バクマン。 #155-1 「仕事場とノート」 いい判断と今から

シェアする

『バクマン。』 155 ページ 「仕事場とノート」 (週刊少年ジャンプ 2011 年 49 号)

Barack Obama: The red, the blue and the United States of America.
(いい判断を──つねに求められる人)

新妻エイジが(いつもどおり)謎の発言をしたり、意外な人物が再登場したり、次の展開へ向けて大きく動いた回でした。

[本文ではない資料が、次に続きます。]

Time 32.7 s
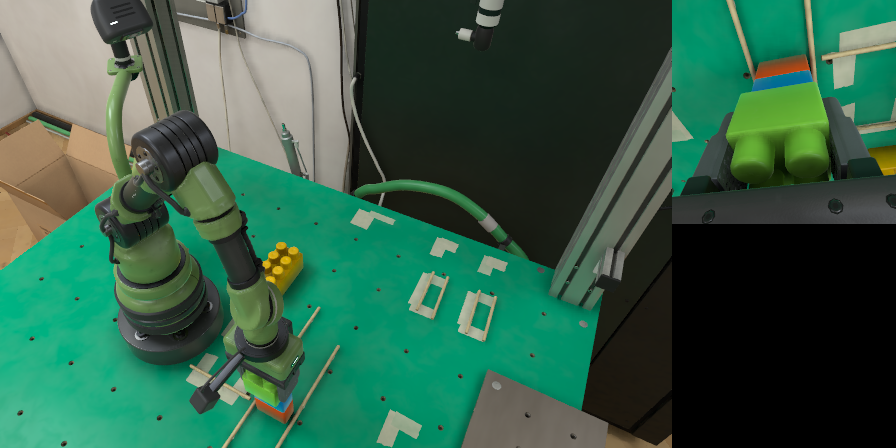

ただし、どちらかと言えば、「準備期間」といった展開です。ファンなら人生で 128 回は口にする「人を選ぶ」話でしたね。地味な回ながら、いろいろと先が想像できて楽しかった。

『PCP』の連載を始めたころは、これこそが亜城木夢叶の代表作! ──と思っていただけに、最近の展開は、すこし悲しい。

しかし、作家にとって最高の傑作とは、最新作であるべきです。今後の亜城木を見守っていきましょう。

会議を 続ける

瓶子編集長が、この時点で大丈夫だと自信を持って発言しているのは、なぜでしょうか。かなり大きな変更を勝手にしていると思うけれど……。

もう長い間コンビを組んできたから、瓶子には佐々木の考えが分かるのでしょうね。だから、きっと佐々木は納得してくれるはずだ──と即断した。

──ん? 以前の佐々木編集長って、「一度 決めたことだ」と言って、頑固なまでに決まりごとを破らない人だった、ような……。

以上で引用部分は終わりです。